With a whistle from the police, all the squatters living on the Bagmati River bank at Thapathali hurry to remove the makeshift shelters of corrugated sheets and hoarding material they erected the previous night. Police will destroy such makeshift homes if they are not removed before daybreak. [break]Removing and remaking makeshift shelters has become daily routine for these people since the past two weeks.
The whole day infants, newborn and the bed-ridden old alike have to face the baking sun. The mercury has been soaring these days. Babita´s mother Shivadevi, 45, said that apart from the heat she has lived with rain and thundershowers during this period. Some policemen also seek refuge in makeshift shelters when there is a hailstorm but they show no mercy after it stops. “They throw away the sheets and all our belongings get soaked,” Shivadevi said.
Babita has some fresh scratches on her face and body from the corrugated sheets. “The strong wind turned the metal sheets over, causing these cuts,” she said. She has not taken any tetanus vaccine nor does her mother have any idea about such things.
Shivadevi said she and her husband used to spend the whole night holding on to the makeshift shelter. Her youngest daughter Shreedevi is suffering from chronic malnutrition and weights not more than five kilograms. She has also remained deprived of immunization. “She has received only two vaccines but I don´t know its type,” her mother said.
Her other four children, Ram 13, Shyam, 11, Kabita, 9, and Sabita, 8, are living at an NGO hostel at Dallu. “Seeing our plight, a foreigner had taken them to the hostel three years ago,” she said.
During Dashain, the children would come to the squatter settlement to be with their parents.

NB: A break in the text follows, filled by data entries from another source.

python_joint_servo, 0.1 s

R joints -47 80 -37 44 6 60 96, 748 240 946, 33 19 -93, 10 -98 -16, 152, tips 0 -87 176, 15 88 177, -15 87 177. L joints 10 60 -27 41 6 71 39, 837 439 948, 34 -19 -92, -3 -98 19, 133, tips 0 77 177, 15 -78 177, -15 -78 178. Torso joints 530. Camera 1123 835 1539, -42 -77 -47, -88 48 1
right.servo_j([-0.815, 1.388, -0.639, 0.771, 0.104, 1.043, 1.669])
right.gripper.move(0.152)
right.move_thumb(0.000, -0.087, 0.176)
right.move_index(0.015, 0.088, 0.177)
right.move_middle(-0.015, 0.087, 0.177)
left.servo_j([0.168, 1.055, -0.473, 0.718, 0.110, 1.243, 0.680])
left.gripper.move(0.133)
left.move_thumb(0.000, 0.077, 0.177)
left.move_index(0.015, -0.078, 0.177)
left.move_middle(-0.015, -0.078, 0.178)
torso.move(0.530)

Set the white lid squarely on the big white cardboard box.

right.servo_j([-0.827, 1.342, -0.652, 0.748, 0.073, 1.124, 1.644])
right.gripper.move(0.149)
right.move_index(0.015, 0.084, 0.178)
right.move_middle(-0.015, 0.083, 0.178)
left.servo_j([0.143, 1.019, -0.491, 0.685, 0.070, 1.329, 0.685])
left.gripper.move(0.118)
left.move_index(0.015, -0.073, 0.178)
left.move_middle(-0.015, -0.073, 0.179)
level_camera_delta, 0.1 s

Shivadevi and her husband are badly perturbed by the feeling that they are living in limbo. She said her older children are well aware of their condition. “They saw the demolition of the squatter settlement on television,” she said
Bimala Tamang, 57, has a similar story. After the government sent bulldozers to raze the settlement her husband Baburam has gone insane. He breaks the kitchen utensils that they were able to save from the bulldozers. They have grown up children but she and her husband continue to live in the squatter settlement. Her two daughters and two sons are married. The youngest, a son, is unmarried but he also does not live with them. Her sons know about the condition of their parents but do not come to see them.
As she does not have a citizenship certificate Bimala remains deprived of the compensation distributed by the government. The Government had offered Rs 15,000 as relief to each squatter family.

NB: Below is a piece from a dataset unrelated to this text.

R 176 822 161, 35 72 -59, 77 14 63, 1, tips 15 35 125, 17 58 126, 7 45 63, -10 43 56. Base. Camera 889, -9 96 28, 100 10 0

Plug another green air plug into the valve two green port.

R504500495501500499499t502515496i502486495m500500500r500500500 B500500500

Similarly, Hira Lal Pashwan and his family also remain deprived of government relief. Pashwan had taken Rs 20,000 in loan from Mahalaxmi Cooperative at Teku to built his shack and offered his citizenship certificate for surety. He remains unable to pay off his debt. They demand citizenship for filling the squatter relief form,” he said.

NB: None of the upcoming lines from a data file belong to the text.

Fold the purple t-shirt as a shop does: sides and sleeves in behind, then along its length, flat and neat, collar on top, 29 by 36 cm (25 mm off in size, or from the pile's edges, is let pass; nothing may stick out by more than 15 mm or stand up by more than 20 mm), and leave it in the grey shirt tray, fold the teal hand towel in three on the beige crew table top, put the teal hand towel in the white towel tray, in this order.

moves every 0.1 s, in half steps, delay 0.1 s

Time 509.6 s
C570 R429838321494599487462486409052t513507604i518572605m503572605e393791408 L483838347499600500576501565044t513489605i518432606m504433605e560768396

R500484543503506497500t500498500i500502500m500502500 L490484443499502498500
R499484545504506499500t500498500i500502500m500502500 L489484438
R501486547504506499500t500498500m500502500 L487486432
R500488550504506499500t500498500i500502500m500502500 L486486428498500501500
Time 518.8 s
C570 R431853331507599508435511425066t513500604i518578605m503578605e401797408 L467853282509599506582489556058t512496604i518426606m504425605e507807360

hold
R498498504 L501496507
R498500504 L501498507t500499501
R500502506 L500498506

Like Pashwan, a lot of squatters are deprived of government relief for lack of citizenship.
The squatters complain that the government has left them in a lurch. After the bulldozing of the squatter settlement, Prime Minister Dr Baburam Bhattarai visited the site and pledged food and shelter to the squatters. He promised to resettle them at Chovar, but people from Kirtipur Municipality have opposed the plan.